As I see it, part of the problem with the approach characteristic of Deneen and company is not merely a romanticizing of halcyon days that are now surely, if not entirely, irrevocably lost and an underappreciation of its own peculiar obstacles to virtue. They also fail to take seriously the ways in which a kind of hyper-Lockeanization of the individual, and the technological dimension of human freedom, actually illuminates the nature of human virtue, and to go one step further, often against its own intentions, further reveals some important truths central to Christian (or Pascalian) psychology.
I’ve made this argument before on this blog to partially rehabilitate Locke even while taking him to task: it is certainly true that his emphasis on the divide between nature and freedom plus the radical autonomy of the individual seem doomed to result in the transformation of every natural human relation into matters of consent and calculations of self interest. This is never more obvious than in his dissection of the family—marriage is nothing other than a “voluntary compact” between two individuals based upon rights and privilages to each other’s bodies and the care parents have for their progeny is reduced to an obligation based on a child’s insufficient measure of rationality (and therefore not yet entirely autonomous freedom). The paradoxical move in Locke’s social scientific thought experiment—attempting to account for all of human life through the prism of autonomous freedom—is that it requires a powerful abstraction of logos from eros—the relation we have to spouses is a matter of cerebral calculation versus erotic longing. Nevertheless, he recognizes that this doesn’t quite capture the incentive for coupling in the first place and therefore he also needs a corresponding de-eroticization of the body—- marriage is a kind of corporeal contract but those carnal motivations are weak enough to succumb to the language of pedestrian interest and computation. Locke, in typical modern form form, wants to liberate the intelect from the will which means reducing the will to the machinations of the intellect. He describes for us a pefectly rational but perfectly loveless family.

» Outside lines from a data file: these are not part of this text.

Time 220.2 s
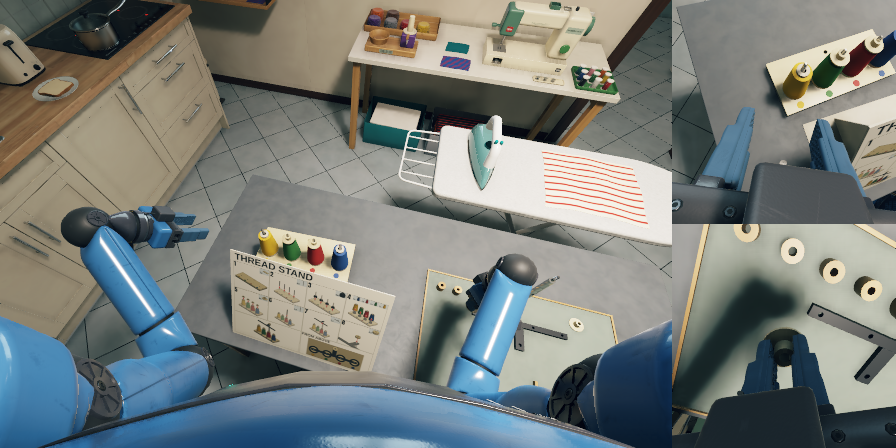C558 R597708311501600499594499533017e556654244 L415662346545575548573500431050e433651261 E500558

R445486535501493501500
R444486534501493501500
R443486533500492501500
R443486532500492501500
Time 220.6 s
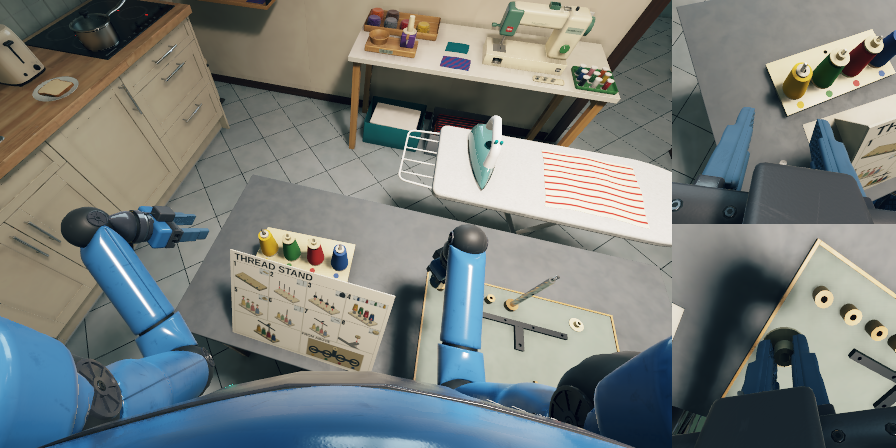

However, Locke’s otherwise perverse depiction of family life does manage to capture an important element of the real significance of the unique individual and of that unique individual’s choice that was historically neglected. He argues for the equality between the man the woman both within their own compact and with respect to the authority they wield over their children. He also argues for the protections that children deserve from harm, the care they must have and are morally obligated to receive, and a certain freedom they should have from their parents once they are capable of making decisions for themselves. Moreover, while Locke certainly goes too far in reducing marriage to one choice among many he does rightfully argue for some real choice consistent with real eros—that marriage is a loving relationship freely entered into by two free and equally significant individuals. Locke’s unhinged reductionism exposes the also unhinged reductionism of those who want marriage to be absorbed into the political, the traditional, or the natural or used to justify the subservience of one to the other. This is one somewhat quasi- Tocquevillian element in my purposely generous reading of Locke—that in loosening conventional ties he does not strengthen but further articulates, against his own intentions, something about the strength and limitations of natural ties.

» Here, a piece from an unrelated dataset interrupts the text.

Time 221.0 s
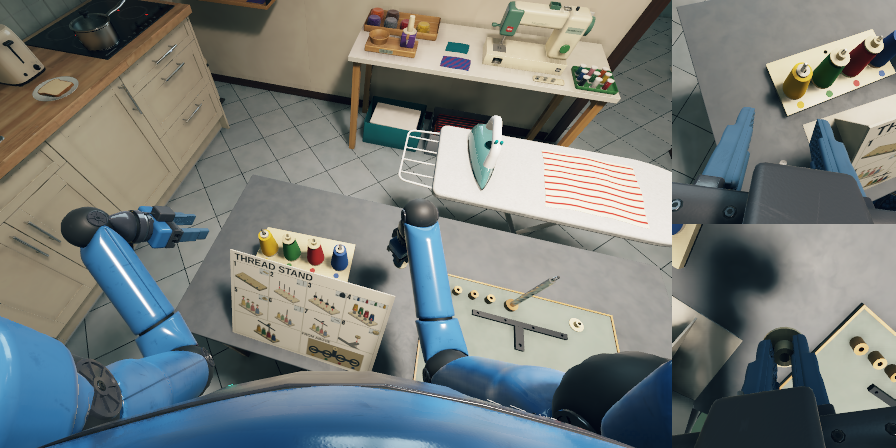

Of course, Locke’s concessions here and there to the erotic nature of marriage and the loving ties of family life defy the parameters of his thought experiment—spouses can divorce each other at will when their interests no longer coincide and sons largely honor their fathers out of an expectation of their patrimony. Nevertheless, Locke’s exaggerated interpretation of freedom—that it only really finds full expression when contrary to nature—still helps to elucidate the way the free choices of the full human person are not simply identical to the dictates of nature or the contingent circumstances of history.
The F-Porchers recognize the technological dimension of freedom that Locke hyperbolically valorized—-they often talk of the tension created between us and nature by the fact of our natural selves and our freedom to transcend our natural selves. However, they seem to think that the modern emphasis (I won’t say discovery) on this individuality unbounded didn’t teach us anything helpful or true about who we are or even help affirm the truth of the Christian anthropology that sees each free, rational, and loving human being as simply irreplaceable and not reducible to any set of political, cultural, or natural circumstances. The problem of Locke’s view is that he narrows human freedom to this technological dimension creating a kind of modern schizophrenia—we are the masters and possessors of nature, the captains of our fate, but we only experience this mastery when our fate is to become other than what we really are—our mastery is driven by a deep misanthropy. Likewise, the problem for the F-Porchers is that they embrace certain conditions that make free moral life optimally possible but then reduce the possibility of that freedom to the historical circumstances within which it emerges. The have very reasonably rejected Locke but without learning some valuable lessons he offers about freedom, individuality, and our place in nature.